Now, because the author took the time to work on it, we can see if this is actually a better method of software development. If LLM development continues deflating the cost of quality software, maybe this will turn out to be the future.
You don't need to be committing the prompts you're using. There's a whole bunch of back and forth in the prompts as you refine. That's not useful information.
What you should do, is use the context window that you've got from writing the code and refine that into a commit message using a skill.
I start with a conversation and then ask the coding agent to write a design doc. It might go through several revisions. The implementation might also be a bit different if something unexpected is found, so afterwards I ask the agent to update it to explain what was implemented.
This naturally happens over several commits. I suppose I could squash them, but I haven't bothered.

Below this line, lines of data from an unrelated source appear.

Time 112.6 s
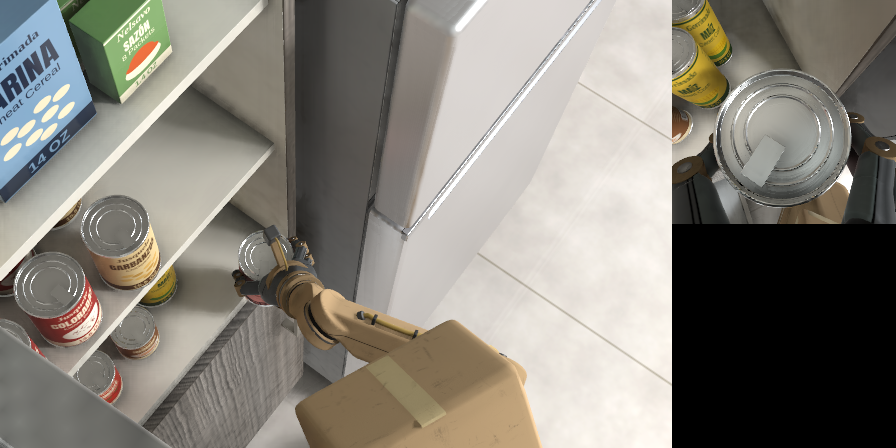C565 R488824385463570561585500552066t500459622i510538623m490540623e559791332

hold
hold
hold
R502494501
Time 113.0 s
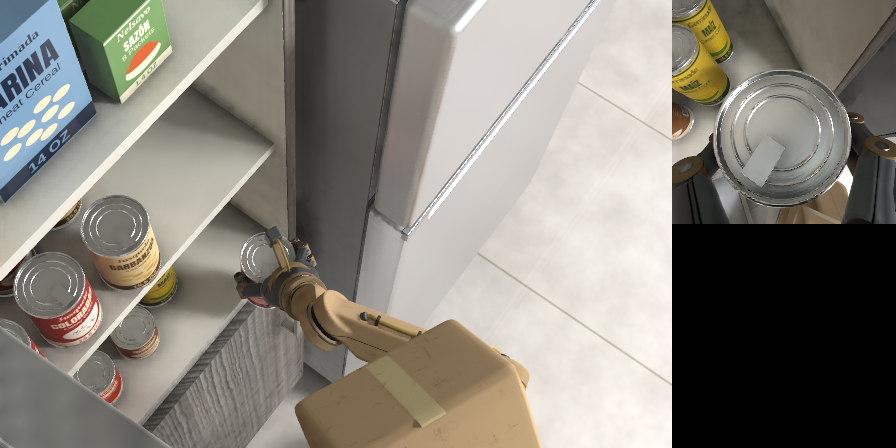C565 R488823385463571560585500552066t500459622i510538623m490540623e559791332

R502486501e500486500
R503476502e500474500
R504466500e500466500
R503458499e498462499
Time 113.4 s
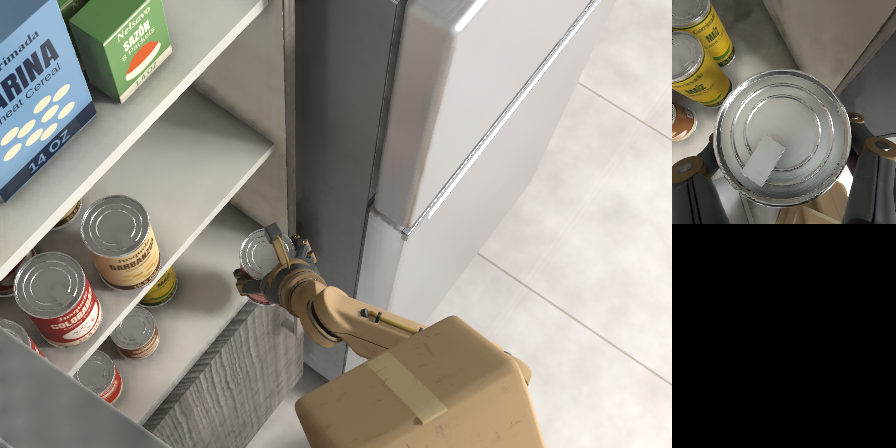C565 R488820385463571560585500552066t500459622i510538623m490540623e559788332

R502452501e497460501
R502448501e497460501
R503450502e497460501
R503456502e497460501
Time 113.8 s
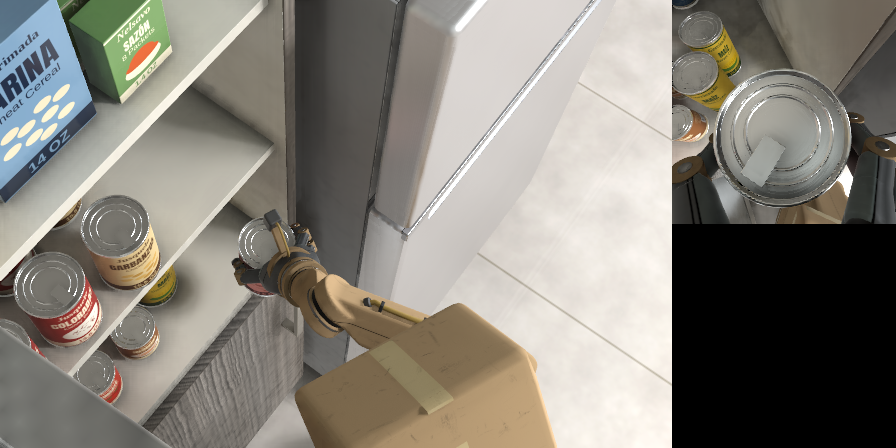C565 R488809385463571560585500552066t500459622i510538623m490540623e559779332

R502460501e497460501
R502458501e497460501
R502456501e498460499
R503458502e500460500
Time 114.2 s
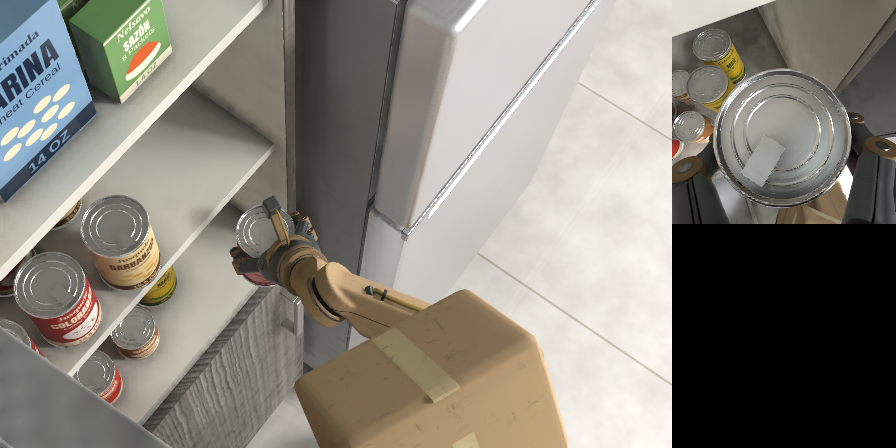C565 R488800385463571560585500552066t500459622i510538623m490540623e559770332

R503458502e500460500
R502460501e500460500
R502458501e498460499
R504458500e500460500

I love this idea although not sure I’d be comfortable with the level of steering control I would get without trying it for real! What would be even better would be to unshittify my poorly written commit message into a beautiful detailed commit message. We can still keep the original in the footnote if we have to.
I'm wondering if this is what I've been thinking of as "prompt source code": the prompts you use, viewed as source code, for producing whatever code actually comes out...
so people can look at what prompts you used to get whatever code you have generated
Poe’s Law applies here. “This is a pretty good parody of vibe coding” I thought, but then I didn’t see example commits like “update heart pacer firmware and push to users”.
I think I'd be more interested in a new worktree job type CLI. At the end of the day I don't want to be reverting commit who were a clear mistake, no matter how good AI will be in the near future.
It’s unclear what the “squash” process is for “make me a foo” + “no not like that”.